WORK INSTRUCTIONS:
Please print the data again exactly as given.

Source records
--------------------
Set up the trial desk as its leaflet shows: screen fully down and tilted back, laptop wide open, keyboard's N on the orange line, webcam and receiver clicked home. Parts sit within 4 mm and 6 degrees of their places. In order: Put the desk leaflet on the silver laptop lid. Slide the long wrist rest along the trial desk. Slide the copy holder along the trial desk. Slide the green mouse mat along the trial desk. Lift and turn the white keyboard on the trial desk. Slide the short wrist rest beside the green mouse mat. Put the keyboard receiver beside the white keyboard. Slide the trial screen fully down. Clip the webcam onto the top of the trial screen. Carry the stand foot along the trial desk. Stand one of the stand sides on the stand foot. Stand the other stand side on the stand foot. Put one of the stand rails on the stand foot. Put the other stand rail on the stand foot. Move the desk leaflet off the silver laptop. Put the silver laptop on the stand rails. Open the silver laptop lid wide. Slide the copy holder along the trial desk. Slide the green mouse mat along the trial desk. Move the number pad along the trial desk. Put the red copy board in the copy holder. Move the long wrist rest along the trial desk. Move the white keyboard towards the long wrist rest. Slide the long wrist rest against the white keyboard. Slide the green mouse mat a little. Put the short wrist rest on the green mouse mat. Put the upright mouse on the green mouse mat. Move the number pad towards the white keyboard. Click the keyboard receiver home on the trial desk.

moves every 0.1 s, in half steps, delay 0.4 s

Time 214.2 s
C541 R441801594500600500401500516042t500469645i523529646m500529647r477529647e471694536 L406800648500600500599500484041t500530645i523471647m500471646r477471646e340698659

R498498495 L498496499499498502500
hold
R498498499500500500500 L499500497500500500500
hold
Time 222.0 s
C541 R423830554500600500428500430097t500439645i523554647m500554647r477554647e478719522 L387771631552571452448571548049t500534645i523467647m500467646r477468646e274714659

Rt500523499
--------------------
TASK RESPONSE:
Set up the trial desk as its leaflet shows: screen fully down and tilted back, laptop wide open, keyboard's N on the orange line, webcam and receiver clicked home. Parts sit within 4 mm and 6 degrees of their places. In order: Put the desk leaflet on the silver laptop lid. Slide the long wrist rest along the trial desk. Slide the copy holder along the trial desk. Slide the green mouse mat along the trial desk. Lift and turn the white keyboard on the trial desk. Slide the short wrist rest beside the green mouse mat. Put the keyboard receiver beside the white keyboard. Slide the trial screen fully down. Clip the webcam onto the top of the trial screen. Carry the stand foot along the trial desk. Stand one of the stand sides on the stand foot. Stand the other stand side on the stand foot. Put one of the stand rails on the stand foot. Put the other stand rail on the stand foot. Move the desk leaflet off the silver laptop. Put the silver laptop on the stand rails. Open the silver laptop lid wide. Slide the copy holder along the trial desk. Slide the green mouse mat along the trial desk. Move the number pad along the trial desk. Put the red copy board in the copy holder. Move the long wrist rest along the trial desk. Move the white keyboard towards the long wrist rest. Slide the long wrist rest against the white keyboard. Slide the green mouse mat a little. Put the short wrist rest on the green mouse mat. Put the upright mouse on the green mouse mat. Move the number pad towards the white keyboard. Click the keyboard receiver home on the trial desk.

moves every 0.1 s, in half steps, delay 0.4 s

Time 214.2 s
C541 R441801594500600500401500516042t500469645i523529646m500529647r477529647e471694536 L406800648500600500599500484041t500530645i523471647m500471646r477471646e340698659

R498498495 L498496499499498502500
hold
R498498499500500500500 L499500497500500500500
hold
Time 222.0 s
C541 R423830554500600500428500430097t500439645i523554647m500554647r477554647e478719522 L387771631552571452448571548049t500534645i523467647m500467646r477468646e274714659

Rt500523499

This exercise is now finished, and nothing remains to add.